Take my partner Mary, for instance: When we first met, she was coming out of a painful separation after a 15-year relationship and almost seemed shell-shocked. In her 20s she had traveled to India, Spain/Morocco and Ireland with girlfriends, but during her married life she increasingly stuck to cities, never venturing too far off the beaten path. The failure of her marriage had left her largely devoid of self-confidence.

Hawaiian-Helicopter-Ride

Bret and Mary explored Hawaii in atypical fashion

Then we went on our very first ecotourism adventure on the Big Island of Hawaii. It was an amazing trip, filled with amazing little inns and luxury hotels, a remarkable helicopter tour over an active volcano and a topsy-turvy boat ride to see the lava flow meeting the sea at sunrise.
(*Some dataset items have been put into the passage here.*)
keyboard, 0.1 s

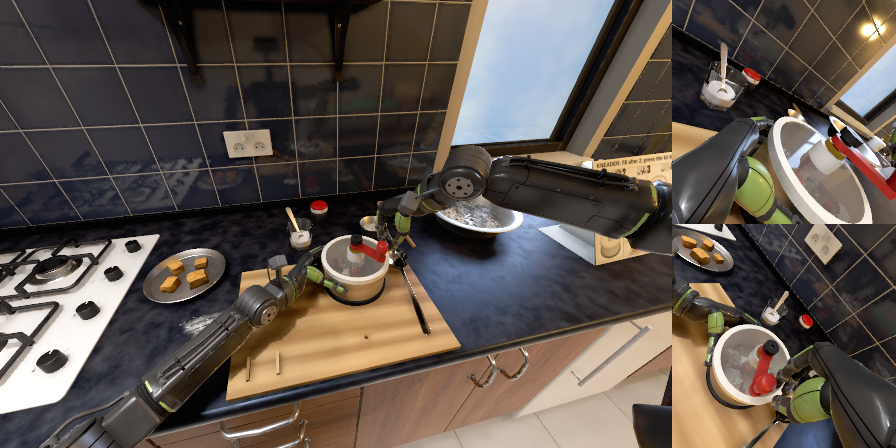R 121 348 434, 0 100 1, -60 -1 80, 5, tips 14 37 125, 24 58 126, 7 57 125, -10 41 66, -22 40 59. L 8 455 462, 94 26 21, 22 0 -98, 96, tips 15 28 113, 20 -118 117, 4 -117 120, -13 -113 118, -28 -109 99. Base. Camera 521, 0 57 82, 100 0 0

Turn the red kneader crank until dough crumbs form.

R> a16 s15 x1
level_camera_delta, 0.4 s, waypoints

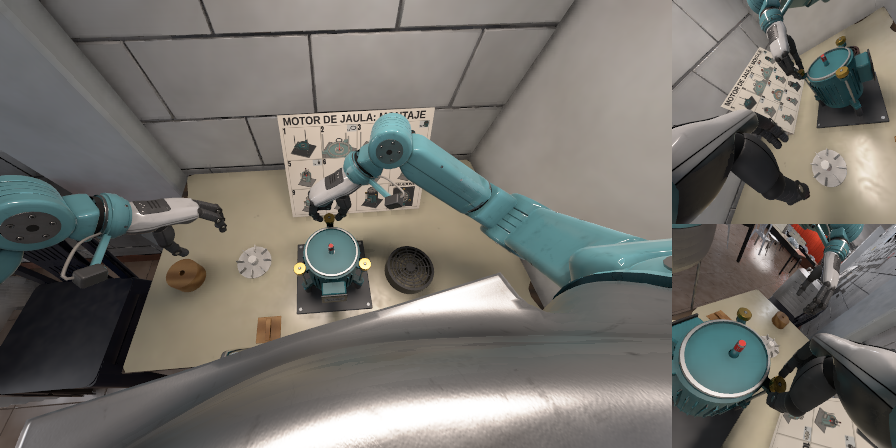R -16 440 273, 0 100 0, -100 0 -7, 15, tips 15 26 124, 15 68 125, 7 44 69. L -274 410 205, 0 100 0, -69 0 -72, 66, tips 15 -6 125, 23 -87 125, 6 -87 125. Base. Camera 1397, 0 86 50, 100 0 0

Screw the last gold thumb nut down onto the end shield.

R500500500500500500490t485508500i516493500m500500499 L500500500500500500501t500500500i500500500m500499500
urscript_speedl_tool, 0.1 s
But the moment that stands out the most in my memory was the day we went snorkeling in Kealakekua Bay (where Captain Cook first landed in Hawaii, and was ultimately killed by the natives). Mary was terrified of putting her face in the water but, after a little hand-holding, she did it anyway. Later, after she got more comfortable, we snorkeled together in a cove surrounded by massive Hawaiian sea turtles­– an experience neither of us will ever forget.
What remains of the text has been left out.